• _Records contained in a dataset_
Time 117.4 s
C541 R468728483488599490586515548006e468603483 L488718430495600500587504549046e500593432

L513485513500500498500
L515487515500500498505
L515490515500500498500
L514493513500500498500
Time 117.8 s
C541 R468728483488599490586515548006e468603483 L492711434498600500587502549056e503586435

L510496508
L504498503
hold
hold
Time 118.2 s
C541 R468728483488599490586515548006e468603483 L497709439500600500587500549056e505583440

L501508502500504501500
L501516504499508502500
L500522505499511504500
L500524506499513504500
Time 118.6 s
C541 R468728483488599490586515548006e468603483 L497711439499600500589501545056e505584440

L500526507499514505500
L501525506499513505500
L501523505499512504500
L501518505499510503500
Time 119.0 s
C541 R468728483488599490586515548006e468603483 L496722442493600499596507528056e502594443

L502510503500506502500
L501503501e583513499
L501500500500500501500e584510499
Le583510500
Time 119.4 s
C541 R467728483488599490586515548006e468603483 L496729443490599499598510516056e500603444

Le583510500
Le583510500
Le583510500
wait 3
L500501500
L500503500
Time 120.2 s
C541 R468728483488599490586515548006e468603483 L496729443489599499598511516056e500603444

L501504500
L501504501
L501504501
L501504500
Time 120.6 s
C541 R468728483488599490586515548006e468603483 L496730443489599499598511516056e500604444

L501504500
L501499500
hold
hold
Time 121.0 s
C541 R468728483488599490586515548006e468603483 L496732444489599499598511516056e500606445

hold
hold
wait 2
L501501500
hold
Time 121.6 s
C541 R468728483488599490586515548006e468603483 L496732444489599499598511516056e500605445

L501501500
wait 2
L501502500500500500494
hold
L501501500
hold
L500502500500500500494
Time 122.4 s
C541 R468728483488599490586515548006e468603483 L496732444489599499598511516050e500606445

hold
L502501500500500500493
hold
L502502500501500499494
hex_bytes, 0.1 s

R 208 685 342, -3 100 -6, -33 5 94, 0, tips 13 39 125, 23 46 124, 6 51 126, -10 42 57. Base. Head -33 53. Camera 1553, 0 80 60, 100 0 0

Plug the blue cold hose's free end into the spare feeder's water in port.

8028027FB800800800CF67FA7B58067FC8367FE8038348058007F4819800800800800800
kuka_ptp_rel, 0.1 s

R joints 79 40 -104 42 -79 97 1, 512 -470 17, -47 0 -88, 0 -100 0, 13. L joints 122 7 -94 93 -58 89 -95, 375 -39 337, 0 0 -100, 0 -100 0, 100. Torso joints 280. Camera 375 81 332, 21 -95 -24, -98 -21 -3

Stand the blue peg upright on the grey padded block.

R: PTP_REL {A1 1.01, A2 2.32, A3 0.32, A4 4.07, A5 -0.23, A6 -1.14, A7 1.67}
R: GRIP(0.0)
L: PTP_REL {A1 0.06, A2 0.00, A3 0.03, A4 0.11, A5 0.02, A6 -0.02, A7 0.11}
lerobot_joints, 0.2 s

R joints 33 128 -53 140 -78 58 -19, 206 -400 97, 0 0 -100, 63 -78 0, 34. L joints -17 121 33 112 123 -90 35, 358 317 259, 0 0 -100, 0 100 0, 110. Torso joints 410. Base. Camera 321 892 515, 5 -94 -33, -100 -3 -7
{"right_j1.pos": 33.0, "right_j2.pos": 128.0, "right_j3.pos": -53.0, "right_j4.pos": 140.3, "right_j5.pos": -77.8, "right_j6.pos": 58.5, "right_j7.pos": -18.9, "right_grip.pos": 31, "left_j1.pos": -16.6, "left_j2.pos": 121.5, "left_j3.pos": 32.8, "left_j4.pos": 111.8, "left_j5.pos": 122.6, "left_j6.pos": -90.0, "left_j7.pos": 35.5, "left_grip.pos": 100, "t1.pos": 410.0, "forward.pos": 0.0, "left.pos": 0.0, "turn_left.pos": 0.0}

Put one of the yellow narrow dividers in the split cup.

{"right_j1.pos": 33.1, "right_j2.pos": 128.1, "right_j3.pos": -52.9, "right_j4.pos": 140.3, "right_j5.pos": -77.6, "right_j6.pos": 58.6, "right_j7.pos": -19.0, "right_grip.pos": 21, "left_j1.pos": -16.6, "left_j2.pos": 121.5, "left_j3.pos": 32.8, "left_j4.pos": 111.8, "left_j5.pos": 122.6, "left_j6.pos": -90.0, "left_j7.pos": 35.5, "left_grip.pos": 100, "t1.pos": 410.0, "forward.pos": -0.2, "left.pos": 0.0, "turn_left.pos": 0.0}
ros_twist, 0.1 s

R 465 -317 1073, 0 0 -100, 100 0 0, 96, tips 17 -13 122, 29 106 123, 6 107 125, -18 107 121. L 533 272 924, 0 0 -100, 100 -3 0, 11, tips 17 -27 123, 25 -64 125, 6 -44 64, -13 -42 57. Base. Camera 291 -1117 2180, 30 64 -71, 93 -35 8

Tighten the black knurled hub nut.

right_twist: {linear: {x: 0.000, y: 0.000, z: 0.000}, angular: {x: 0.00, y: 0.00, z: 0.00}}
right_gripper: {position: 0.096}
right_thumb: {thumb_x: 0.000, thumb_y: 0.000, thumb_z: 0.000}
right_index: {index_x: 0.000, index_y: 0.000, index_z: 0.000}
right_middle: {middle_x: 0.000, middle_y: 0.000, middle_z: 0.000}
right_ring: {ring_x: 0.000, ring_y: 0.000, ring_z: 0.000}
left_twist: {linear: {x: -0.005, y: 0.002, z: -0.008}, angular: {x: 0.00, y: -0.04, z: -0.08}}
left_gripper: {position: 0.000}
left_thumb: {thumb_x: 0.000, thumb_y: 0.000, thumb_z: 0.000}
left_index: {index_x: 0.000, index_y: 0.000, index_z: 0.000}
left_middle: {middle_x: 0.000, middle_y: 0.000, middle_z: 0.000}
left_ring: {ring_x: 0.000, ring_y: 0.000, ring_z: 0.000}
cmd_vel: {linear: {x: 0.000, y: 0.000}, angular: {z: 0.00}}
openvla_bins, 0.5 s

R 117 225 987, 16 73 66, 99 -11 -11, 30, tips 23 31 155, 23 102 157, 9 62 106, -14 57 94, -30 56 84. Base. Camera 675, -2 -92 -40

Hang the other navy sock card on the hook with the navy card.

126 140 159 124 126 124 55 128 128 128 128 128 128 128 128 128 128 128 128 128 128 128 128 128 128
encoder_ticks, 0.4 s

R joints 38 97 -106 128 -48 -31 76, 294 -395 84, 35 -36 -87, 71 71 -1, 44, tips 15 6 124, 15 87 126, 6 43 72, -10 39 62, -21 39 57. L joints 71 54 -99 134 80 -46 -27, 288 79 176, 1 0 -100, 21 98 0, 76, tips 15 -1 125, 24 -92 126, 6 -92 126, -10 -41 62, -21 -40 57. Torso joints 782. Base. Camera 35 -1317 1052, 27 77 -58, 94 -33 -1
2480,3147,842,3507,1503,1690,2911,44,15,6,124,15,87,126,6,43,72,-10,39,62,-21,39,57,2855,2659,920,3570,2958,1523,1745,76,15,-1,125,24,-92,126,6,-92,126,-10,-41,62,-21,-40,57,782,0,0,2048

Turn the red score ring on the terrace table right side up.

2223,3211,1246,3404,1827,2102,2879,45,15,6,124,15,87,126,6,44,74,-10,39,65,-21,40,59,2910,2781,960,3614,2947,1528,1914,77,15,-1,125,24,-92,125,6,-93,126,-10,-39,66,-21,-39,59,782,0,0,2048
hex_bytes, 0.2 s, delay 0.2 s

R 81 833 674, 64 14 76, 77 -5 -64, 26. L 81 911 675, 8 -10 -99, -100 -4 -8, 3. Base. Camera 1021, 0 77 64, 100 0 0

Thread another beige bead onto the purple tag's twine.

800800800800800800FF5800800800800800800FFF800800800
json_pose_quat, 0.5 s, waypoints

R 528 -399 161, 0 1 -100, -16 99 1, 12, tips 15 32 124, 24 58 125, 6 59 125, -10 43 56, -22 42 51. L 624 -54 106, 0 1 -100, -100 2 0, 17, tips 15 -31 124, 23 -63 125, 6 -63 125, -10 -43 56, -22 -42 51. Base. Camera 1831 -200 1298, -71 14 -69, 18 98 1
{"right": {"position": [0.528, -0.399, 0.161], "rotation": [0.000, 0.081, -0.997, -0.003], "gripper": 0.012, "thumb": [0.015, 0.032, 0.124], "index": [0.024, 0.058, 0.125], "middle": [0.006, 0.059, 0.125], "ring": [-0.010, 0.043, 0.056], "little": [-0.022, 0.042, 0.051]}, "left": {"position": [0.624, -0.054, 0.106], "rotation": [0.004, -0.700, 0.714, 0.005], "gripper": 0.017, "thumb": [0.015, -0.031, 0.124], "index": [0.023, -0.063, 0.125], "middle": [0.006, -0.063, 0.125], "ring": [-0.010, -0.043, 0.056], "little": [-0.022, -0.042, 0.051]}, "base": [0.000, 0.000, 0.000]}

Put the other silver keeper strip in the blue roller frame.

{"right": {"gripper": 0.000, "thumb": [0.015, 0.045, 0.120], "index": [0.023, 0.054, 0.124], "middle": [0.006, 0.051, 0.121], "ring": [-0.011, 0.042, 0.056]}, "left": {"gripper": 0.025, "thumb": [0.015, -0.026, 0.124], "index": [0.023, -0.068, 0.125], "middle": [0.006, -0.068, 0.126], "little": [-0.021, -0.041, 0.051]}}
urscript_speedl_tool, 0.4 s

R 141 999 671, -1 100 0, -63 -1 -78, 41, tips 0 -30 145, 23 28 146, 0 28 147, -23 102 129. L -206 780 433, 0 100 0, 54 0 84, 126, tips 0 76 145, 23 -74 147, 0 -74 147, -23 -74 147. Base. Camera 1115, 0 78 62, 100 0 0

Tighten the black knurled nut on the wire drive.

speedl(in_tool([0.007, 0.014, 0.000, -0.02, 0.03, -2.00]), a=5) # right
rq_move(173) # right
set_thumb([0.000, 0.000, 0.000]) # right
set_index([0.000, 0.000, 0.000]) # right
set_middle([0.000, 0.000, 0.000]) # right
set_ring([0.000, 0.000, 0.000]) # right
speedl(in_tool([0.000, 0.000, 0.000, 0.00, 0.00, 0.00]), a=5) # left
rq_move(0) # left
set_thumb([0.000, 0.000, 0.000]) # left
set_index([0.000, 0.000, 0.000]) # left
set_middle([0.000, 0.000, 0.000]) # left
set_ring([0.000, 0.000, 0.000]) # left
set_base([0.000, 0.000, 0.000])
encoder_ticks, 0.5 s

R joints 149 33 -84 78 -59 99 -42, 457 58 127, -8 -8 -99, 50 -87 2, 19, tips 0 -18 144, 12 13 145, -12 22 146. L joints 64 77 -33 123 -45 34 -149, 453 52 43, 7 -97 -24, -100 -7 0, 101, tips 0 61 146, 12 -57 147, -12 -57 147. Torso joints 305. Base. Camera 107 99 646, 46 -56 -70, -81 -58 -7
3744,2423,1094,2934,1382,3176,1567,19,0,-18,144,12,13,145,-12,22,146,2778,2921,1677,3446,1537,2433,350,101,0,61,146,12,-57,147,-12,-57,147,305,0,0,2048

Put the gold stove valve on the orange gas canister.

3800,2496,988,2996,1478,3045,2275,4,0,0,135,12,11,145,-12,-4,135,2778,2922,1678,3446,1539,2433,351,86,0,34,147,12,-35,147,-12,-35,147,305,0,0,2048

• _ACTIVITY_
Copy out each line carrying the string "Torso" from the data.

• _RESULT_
R joints 79 40 -104 42 -79 97 1, 512 -470 17, -47 0 -88, 0 -100 0, 13. L joints 122 7 -94 93 -58 89 -95, 375 -39 337, 0 0 -100, 0 -100 0, 100. Torso joints 280. Camera 375 81 332, 21 -95 -24, -98 -21 -3
R joints 33 128 -53 140 -78 58 -19, 206 -400 97, 0 0 -100, 63 -78 0, 34. L joints -17 121 33 112 123 -90 35, 358 317 259, 0 0 -100, 0 100 0, 110. Torso joints 410. Base. Camera 321 892 515, 5 -94 -33, -100 -3 -7
R joints 38 97 -106 128 -48 -31 76, 294 -395 84, 35 -36 -87, 71 71 -1, 44, tips 15 6 124, 15 87 126, 6 43 72, -10 39 62, -21 39 57. L joints 71 54 -99 134 80 -46 -27, 288 79 176, 1 0 -100, 21 98 0, 76, tips 15 -1 125, 24 -92 126, 6 -92 126, -10 -41 62, -21 -40 57. Torso joints 782. Base. Camera 35 -1317 1052, 27 77 -58, 94 -33 -1
R joints 149 33 -84 78 -59 99 -42, 457 58 127, -8 -8 -99, 50 -87 2, 19, tips 0 -18 144, 12 13 145, -12 22 146. L joints 64 77 -33 123 -45 34 -149, 453 52 43, 7 -97 -24, -100 -7 0, 101, tips 0 61 146, 12 -57 147, -12 -57 147. Torso joints 305. Base. Camera 107 99 646, 46 -56 -70, -81 -58 -7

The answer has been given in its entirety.